A Real Time Detector for Low Energy Neutrinos

Borexino is a particle physics experiment performed by an international collaboration in the “Hall C” of the Laboratori Nazionali del Gran Sasso (LNGS).  The Borexino physics program is centered on solar neutrino, but also includes other relevant topics in low background neutrino detection (including geoneutrinos) and underground physics.
Borexino Detector

The Borexino detector is a large, low background liquid scintillator detector designed to reveal low energy (sub-MeV) neutrinos in real time.  It was built with the main goals of performing solar neutrinos spectroscopy and to measure the 7Be neutrino flux from the Sun.

The very low energy threshold needed to achieve such goals in turn required an extreme radiopurity of the detector (at least 10 orders of magnitude better than in typical natural conditions).  Nothing is standard in Borexino: all detector parts and components had to be developed ad hoc, with all involved materials carefully selected for radiopurity (measurements were made with germanium detectors and mass spectrometers). Everything had to go through clean rooms (five were built around the detector). The inside of the detector itself have been equipped as a clean room. The welds were TIG in nitrogen or argon atmosphere, all surfaces were pickled and passivated, the nitrogen for stripping was cryogenically purified, etc.
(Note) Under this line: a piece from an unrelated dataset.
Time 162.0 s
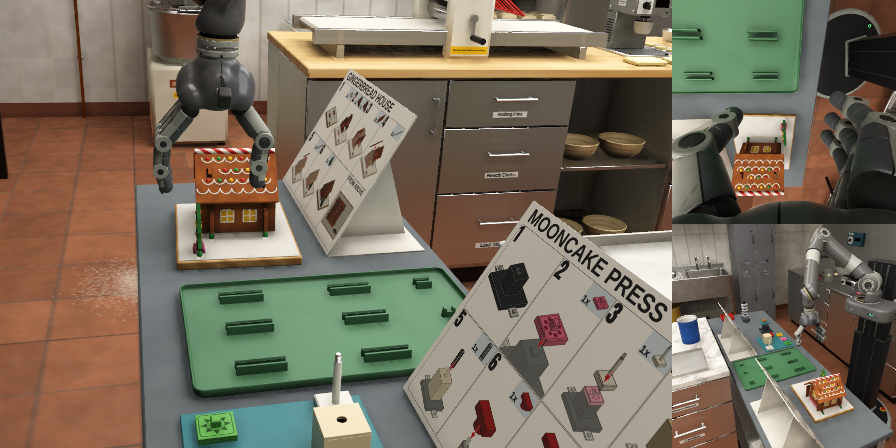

A Borexino prototype, called the Counting Test Facility (CTF), has been built and operated in the Hall C of LNGS between 1994 and ’96.  This (now dismantled) detector demonstrated the achievement of ultra-low count rates (radiopurity of the order of 10-16g/g of 238U equivalent) on the several-ton scale.

The Borexino detector have been built on the CTF experience. Construction have been completed on May 15, 2007.  The first data acquisition (DAQ) run with the full detector was started on May 16, 2007.  The last DAQ run (#36744) have been stopped on Oct 7, 2021 @ 11:26 am CET, and the detector decommissioning has begun.

The extraordinary radiopurity achieved by Borexino (unprecedented for such a large detector), further improved over the years, have made it possible to accomplish not only its primary goals but also to produce many other interesting results both within and beyond the Standard Model of particle physics.

A selection of the experimental data acquired and analysed by the Borexino collaboration for some of our publications has been made freely available as “Open Data”.